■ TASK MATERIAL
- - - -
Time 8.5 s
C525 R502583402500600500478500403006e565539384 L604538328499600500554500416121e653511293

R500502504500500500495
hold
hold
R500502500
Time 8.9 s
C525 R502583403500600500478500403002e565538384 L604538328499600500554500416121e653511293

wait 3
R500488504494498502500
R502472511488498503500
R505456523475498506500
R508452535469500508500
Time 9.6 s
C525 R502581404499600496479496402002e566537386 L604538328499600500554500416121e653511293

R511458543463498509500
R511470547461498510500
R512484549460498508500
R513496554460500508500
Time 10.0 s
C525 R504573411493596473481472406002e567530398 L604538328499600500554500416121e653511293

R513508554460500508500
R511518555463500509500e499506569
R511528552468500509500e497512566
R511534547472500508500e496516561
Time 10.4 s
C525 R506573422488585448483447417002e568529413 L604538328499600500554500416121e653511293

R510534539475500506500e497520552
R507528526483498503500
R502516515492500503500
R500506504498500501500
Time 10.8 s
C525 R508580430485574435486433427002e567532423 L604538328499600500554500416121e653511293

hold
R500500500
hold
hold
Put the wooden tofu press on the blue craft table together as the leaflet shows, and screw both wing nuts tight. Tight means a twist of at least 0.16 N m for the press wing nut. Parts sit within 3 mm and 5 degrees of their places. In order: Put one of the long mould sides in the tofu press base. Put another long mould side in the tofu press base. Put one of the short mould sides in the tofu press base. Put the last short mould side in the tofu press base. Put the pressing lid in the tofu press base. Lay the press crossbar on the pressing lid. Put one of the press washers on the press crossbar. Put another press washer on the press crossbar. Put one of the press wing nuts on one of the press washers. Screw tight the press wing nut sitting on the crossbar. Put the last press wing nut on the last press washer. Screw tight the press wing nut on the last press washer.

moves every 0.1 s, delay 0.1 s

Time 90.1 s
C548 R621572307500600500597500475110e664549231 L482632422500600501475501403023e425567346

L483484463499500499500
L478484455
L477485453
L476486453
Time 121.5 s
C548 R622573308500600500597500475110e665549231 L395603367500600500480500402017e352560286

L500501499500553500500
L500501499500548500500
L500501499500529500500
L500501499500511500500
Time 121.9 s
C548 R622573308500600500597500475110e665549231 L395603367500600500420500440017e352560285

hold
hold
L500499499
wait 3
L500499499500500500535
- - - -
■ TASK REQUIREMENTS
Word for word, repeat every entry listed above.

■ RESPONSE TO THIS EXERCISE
Time 8.5 s
C525 R502583402500600500478500403006e565539384 L604538328499600500554500416121e653511293

R500502504500500500495
hold
hold
R500502500
Time 8.9 s
C525 R502583403500600500478500403002e565538384 L604538328499600500554500416121e653511293

wait 3
R500488504494498502500
R502472511488498503500
R505456523475498506500
R508452535469500508500
Time 9.6 s
C525 R502581404499600496479496402002e566537386 L604538328499600500554500416121e653511293

R511458543463498509500
R511470547461498510500
R512484549460498508500
R513496554460500508500
Time 10.0 s
C525 R504573411493596473481472406002e567530398 L604538328499600500554500416121e653511293

R513508554460500508500
R511518555463500509500e499506569
R511528552468500509500e497512566
R511534547472500508500e496516561
Time 10.4 s
C525 R506573422488585448483447417002e568529413 L604538328499600500554500416121e653511293

R510534539475500506500e497520552
R507528526483498503500
R502516515492500503500
R500506504498500501500
Time 10.8 s
C525 R508580430485574435486433427002e567532423 L604538328499600500554500416121e653511293

hold
R500500500
hold
hold
Put the wooden tofu press on the blue craft table together as the leaflet shows, and screw both wing nuts tight. Tight means a twist of at least 0.16 N m for the press wing nut. Parts sit within 3 mm and 5 degrees of their places. In order: Put one of the long mould sides in the tofu press base. Put another long mould side in the tofu press base. Put one of the short mould sides in the tofu press base. Put the last short mould side in the tofu press base. Put the pressing lid in the tofu press base. Lay the press crossbar on the pressing lid. Put one of the press washers on the press crossbar. Put another press washer on the press crossbar. Put one of the press wing nuts on one of the press washers. Screw tight the press wing nut sitting on the crossbar. Put the last press wing nut on the last press washer. Screw tight the press wing nut on the last press washer.

moves every 0.1 s, delay 0.1 s

Time 90.1 s
C548 R621572307500600500597500475110e664549231 L482632422500600501475501403023e425567346

L483484463499500499500
L478484455
L477485453
L476486453
Time 121.5 s
C548 R622573308500600500597500475110e665549231 L395603367500600500480500402017e352560286

L500501499500553500500
L500501499500548500500
L500501499500529500500
L500501499500511500500
Time 121.9 s
C548 R622573308500600500597500475110e665549231 L395603367500600500420500440017e352560285

hold
hold
L500499499
wait 3
L500499499500500500535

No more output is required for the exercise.